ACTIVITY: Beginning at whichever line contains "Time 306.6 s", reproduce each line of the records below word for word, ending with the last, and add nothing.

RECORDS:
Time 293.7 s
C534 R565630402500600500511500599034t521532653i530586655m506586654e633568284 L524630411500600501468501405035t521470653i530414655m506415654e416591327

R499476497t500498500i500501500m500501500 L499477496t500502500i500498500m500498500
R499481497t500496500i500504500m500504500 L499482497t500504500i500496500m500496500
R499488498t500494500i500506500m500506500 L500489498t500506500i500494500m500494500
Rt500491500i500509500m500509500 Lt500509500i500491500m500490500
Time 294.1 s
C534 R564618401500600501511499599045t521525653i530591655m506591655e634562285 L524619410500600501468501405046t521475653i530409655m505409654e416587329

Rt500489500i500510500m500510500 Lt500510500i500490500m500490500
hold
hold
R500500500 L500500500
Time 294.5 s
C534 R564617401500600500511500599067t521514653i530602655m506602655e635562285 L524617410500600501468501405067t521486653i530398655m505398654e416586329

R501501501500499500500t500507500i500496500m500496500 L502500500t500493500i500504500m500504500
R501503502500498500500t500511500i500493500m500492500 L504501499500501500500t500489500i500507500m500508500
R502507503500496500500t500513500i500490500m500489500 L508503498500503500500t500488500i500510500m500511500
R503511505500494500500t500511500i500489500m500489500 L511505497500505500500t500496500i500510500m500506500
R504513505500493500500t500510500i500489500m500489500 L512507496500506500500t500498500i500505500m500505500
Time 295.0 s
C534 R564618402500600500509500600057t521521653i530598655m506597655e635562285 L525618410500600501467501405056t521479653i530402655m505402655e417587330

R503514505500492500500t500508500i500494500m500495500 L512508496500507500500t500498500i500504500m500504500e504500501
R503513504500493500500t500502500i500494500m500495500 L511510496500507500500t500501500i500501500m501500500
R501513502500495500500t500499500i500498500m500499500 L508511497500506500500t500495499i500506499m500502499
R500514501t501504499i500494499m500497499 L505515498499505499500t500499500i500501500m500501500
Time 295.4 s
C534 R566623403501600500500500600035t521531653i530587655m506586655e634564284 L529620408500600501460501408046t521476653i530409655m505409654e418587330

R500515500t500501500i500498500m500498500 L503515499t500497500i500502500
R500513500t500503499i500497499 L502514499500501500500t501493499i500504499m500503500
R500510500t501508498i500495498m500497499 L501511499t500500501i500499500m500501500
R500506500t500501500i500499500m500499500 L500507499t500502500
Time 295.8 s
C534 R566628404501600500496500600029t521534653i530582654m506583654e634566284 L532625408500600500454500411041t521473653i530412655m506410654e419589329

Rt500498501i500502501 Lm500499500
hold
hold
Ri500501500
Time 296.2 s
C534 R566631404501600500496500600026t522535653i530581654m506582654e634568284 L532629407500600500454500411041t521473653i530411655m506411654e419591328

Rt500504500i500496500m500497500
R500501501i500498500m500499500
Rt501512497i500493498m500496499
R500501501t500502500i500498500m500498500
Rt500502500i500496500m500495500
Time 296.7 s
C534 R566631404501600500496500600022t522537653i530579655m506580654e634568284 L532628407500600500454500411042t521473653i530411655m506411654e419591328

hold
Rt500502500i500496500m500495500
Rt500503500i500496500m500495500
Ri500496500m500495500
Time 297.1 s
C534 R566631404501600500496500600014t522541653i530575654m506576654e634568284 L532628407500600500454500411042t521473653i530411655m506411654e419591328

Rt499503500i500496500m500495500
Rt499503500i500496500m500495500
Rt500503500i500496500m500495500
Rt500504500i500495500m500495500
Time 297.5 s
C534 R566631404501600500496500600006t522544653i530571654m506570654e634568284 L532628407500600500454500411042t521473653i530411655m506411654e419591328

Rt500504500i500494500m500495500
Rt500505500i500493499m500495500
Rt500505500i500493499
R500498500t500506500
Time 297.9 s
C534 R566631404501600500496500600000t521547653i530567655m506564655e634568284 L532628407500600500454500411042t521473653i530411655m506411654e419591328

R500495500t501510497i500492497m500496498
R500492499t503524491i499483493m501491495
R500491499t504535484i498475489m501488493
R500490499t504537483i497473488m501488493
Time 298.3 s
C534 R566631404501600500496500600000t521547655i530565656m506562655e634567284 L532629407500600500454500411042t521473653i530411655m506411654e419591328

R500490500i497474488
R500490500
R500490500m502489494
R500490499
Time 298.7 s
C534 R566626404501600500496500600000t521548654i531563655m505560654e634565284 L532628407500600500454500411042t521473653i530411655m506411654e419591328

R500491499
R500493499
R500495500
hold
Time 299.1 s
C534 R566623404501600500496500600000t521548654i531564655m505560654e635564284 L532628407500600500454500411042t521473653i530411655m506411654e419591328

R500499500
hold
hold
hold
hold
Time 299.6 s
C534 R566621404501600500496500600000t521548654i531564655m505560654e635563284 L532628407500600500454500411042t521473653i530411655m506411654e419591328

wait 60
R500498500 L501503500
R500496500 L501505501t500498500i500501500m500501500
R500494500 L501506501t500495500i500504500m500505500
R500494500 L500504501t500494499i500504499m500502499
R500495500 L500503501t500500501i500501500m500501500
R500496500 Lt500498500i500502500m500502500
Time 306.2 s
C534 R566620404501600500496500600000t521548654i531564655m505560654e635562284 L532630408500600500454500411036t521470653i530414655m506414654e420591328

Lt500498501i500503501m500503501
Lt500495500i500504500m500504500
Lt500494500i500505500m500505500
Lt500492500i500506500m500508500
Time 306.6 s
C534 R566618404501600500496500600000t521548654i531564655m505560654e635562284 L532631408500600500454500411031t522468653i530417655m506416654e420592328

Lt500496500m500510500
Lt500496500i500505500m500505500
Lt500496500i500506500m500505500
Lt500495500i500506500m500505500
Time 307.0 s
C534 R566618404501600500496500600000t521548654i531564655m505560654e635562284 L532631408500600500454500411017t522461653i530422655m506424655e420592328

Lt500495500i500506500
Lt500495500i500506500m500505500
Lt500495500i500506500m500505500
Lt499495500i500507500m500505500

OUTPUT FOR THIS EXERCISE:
Time 306.6 s
C534 R566618404501600500496500600000t521548654i531564655m505560654e635562284 L532631408500600500454500411031t522468653i530417655m506416654e420592328

Lt500496500m500510500
Lt500496500i500505500m500505500
Lt500496500i500506500m500505500
Lt500495500i500506500m500505500
Time 307.0 s
C534 R566618404501600500496500600000t521548654i531564655m505560654e635562284 L532631408500600500454500411017t522461653i530422655m506424655e420592328

Lt500495500i500506500
Lt500495500i500506500m500505500
Lt500495500i500506500m500505500
Lt499495500i500507500m500505500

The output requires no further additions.